Uint8Array is a great choice for browser-based apps like miniLock. In nodejs apps, the standard is to use node's Buffer system, which is used by many other npm libraries and in all IO including networks and local filesystem operations. While it is easy to convert types with new Uint8Array(buffer) and new Buffer(uint8array) these are both unsatisfying because both conversions create copies of data - not references. Copying can be slow for larger pieces of data, but maybe more importantly it means secrets like secretKeys and nonces end up being duplicated whenever a conversion is needed, leaving them floating around for garbage collection unless lots of care (and extra code) is written to zero those resources out. This provides a dangerous incentive for people to write less secure code. Even people with good intentions would have a difficult time keeping track of it all.

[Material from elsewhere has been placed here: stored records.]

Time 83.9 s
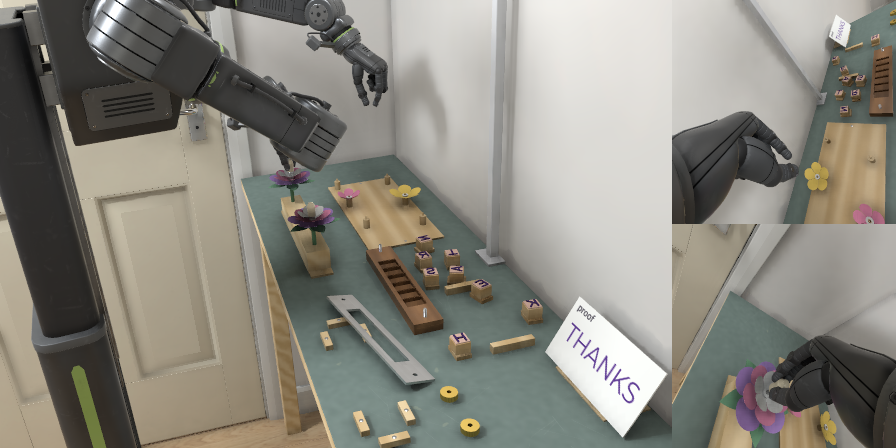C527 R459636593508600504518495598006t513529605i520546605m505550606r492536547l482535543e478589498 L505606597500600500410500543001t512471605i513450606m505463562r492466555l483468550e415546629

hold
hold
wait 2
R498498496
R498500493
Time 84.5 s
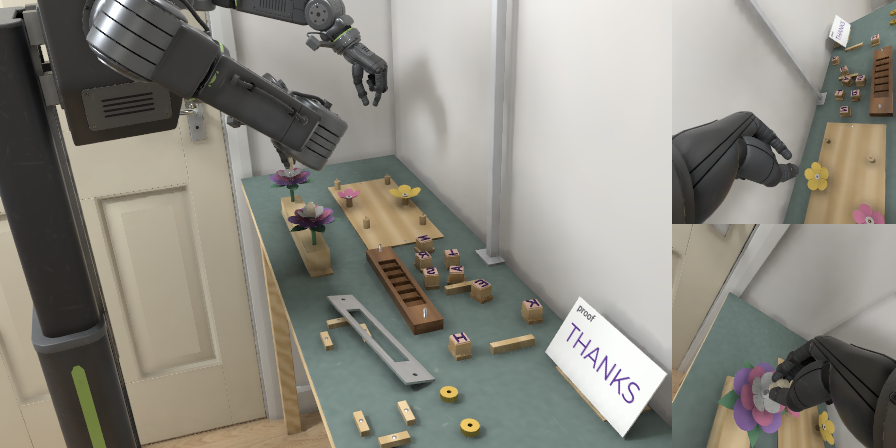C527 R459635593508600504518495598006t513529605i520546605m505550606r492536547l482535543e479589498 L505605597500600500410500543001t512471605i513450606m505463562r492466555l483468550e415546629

Skimming the tweetnacl-js source it seems like Buffer and Uint8Array both provide equivalent functionality for crypto uses. One difference is that node Buffers are not preinitialized with zeros. Buffers contain garbage data from system memory similar to a malloc. This provides a performance boost but might make detecting bugs more difficult when cryptographically random input is expected and sort-of random garbage data is erroneously received.

I'd like tweetnacl-js to offer a way to switch it from Uint8Array to Buffer objects, and I'd prefer it default to Buffer when it's available. Both Uint8Array and Buffer provide [] byte accessors and a 'length' property. I think that's all tweetnacl-js needs?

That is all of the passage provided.